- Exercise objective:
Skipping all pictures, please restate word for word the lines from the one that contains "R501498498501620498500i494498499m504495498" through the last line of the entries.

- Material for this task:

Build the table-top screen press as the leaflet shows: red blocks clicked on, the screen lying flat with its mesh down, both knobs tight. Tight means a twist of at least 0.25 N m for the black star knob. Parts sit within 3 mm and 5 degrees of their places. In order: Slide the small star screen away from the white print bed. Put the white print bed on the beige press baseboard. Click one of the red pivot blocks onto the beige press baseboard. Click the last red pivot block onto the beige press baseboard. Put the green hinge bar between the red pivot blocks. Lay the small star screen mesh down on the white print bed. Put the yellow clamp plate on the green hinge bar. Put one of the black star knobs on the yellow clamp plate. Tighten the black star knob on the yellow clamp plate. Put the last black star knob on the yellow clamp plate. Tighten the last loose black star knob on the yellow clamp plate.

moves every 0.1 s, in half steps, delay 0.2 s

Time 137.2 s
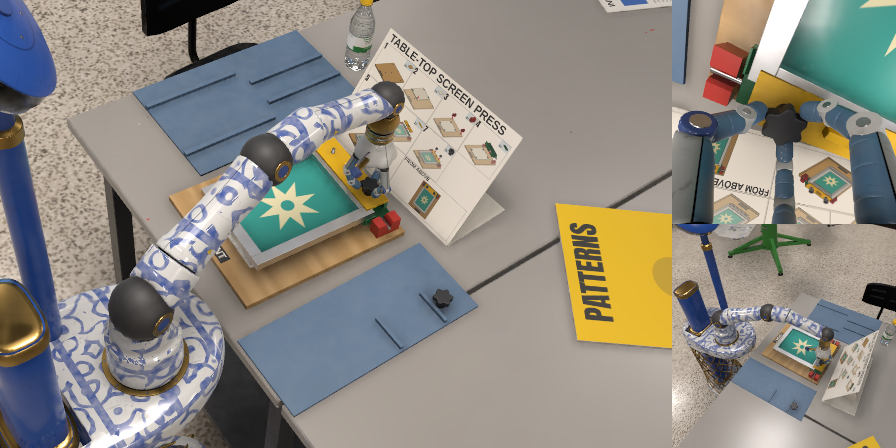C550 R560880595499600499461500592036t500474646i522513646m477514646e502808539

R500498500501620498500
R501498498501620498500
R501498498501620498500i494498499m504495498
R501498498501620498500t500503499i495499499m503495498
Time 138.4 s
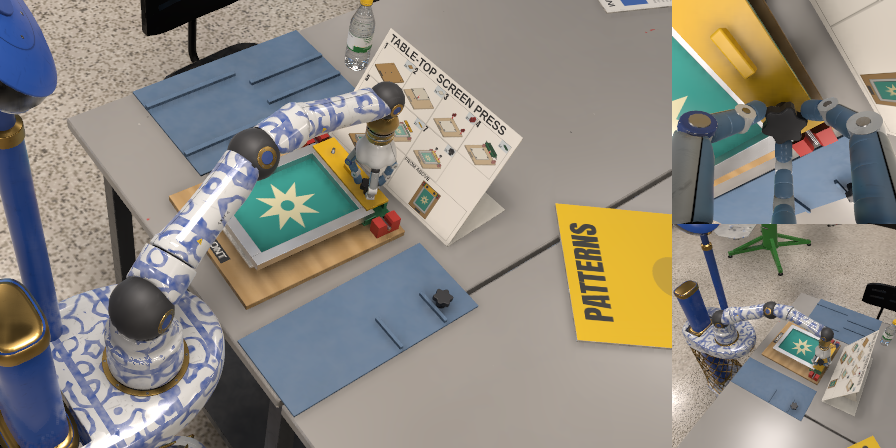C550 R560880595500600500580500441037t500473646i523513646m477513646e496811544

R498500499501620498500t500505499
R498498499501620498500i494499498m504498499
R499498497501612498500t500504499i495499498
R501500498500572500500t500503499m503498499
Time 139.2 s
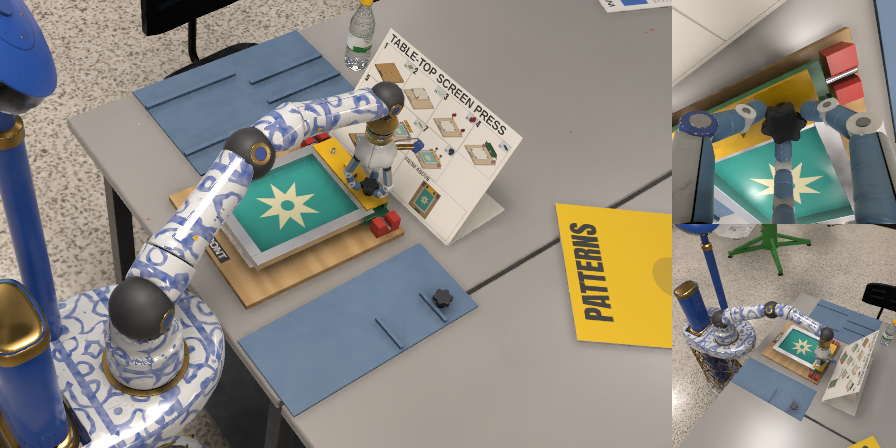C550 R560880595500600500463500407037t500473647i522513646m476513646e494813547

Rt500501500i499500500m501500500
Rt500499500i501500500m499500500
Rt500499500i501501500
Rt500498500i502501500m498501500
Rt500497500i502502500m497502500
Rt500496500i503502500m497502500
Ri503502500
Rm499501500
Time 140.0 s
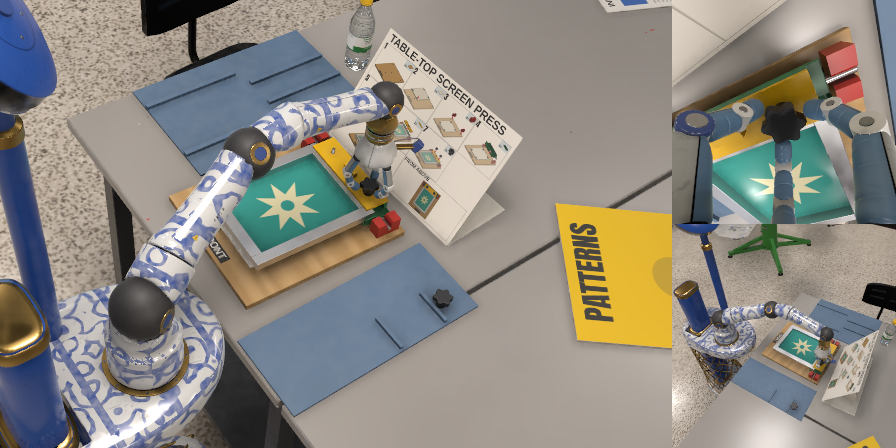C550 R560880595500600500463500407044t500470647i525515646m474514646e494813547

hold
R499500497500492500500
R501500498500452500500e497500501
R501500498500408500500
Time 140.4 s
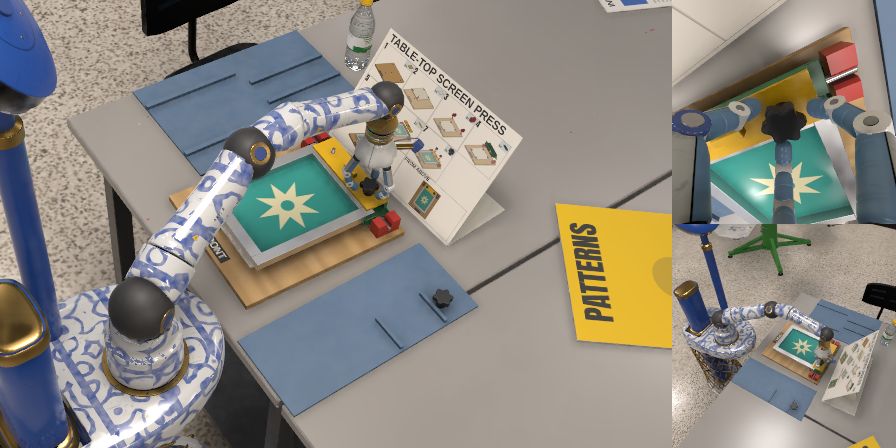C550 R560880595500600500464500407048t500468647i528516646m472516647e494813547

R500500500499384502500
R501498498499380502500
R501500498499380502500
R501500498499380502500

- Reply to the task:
R501498498501620498500i494498499m504495498
R501498498501620498500t500503499i495499499m503495498
Time 138.4 s
C550 R560880595500600500580500441037t500473646i523513646m477513646e496811544

R498500499501620498500t500505499
R498498499501620498500i494499498m504498499
R499498497501612498500t500504499i495499498
R501500498500572500500t500503499m503498499
Time 139.2 s
C550 R560880595500600500463500407037t500473647i522513646m476513646e494813547

Rt500501500i499500500m501500500
Rt500499500i501500500m499500500
Rt500499500i501501500
Rt500498500i502501500m498501500
Rt500497500i502502500m497502500
Rt500496500i503502500m497502500
Ri503502500
Rm499501500
Time 140.0 s
C550 R560880595500600500463500407044t500470647i525515646m474514646e494813547

hold
R499500497500492500500
R501500498500452500500e497500501
R501500498500408500500
Time 140.4 s
C550 R560880595500600500464500407048t500468647i528516646m472516647e494813547

R500500500499384502500
R501498498499380502500
R501500498499380502500
R501500498499380502500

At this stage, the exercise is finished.